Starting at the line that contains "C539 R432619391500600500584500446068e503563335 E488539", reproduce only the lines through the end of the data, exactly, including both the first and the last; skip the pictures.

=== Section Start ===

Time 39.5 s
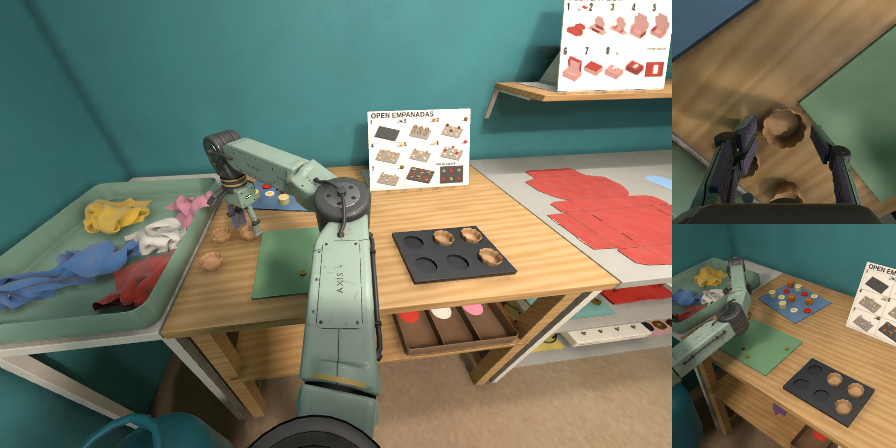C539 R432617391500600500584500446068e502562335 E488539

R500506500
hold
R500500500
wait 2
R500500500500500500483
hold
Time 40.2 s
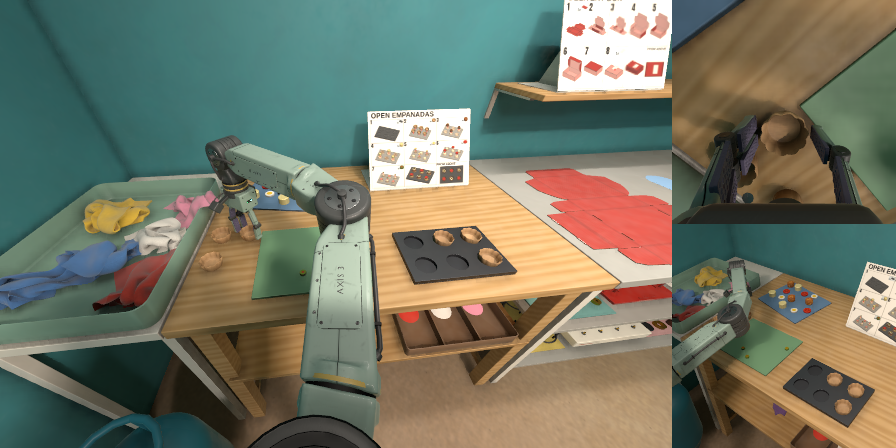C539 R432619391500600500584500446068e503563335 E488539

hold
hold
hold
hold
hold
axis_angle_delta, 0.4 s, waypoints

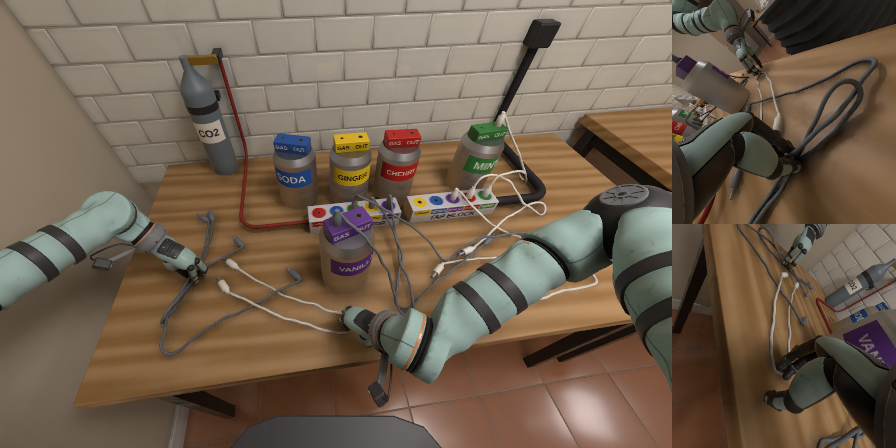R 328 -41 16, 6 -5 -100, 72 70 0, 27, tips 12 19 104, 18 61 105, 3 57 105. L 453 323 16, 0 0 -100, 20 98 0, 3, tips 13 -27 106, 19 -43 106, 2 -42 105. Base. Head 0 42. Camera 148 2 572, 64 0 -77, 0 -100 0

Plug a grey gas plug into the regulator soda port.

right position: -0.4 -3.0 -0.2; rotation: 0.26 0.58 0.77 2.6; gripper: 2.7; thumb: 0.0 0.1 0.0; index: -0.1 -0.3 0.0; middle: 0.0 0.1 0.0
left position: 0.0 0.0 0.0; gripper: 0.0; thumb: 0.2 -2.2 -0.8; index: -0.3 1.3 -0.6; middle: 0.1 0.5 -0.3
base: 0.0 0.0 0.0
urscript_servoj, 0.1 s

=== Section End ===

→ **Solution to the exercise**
C539 R432619391500600500584500446068e503563335 E488539

hold
hold
hold
hold
hold
axis_angle_delta, 0.4 s, waypoints

R 328 -41 16, 6 -5 -100, 72 70 0, 27, tips 12 19 104, 18 61 105, 3 57 105. L 453 323 16, 0 0 -100, 20 98 0, 3, tips 13 -27 106, 19 -43 106, 2 -42 105. Base. Head 0 42. Camera 148 2 572, 64 0 -77, 0 -100 0

Plug a grey gas plug into the regulator soda port.

right position: -0.4 -3.0 -0.2; rotation: 0.26 0.58 0.77 2.6; gripper: 2.7; thumb: 0.0 0.1 0.0; index: -0.1 -0.3 0.0; middle: 0.0 0.1 0.0
left position: 0.0 0.0 0.0; gripper: 0.0; thumb: 0.2 -2.2 -0.8; index: -0.3 1.3 -0.6; middle: 0.1 0.5 -0.3
base: 0.0 0.0 0.0
urscript_servoj, 0.1 s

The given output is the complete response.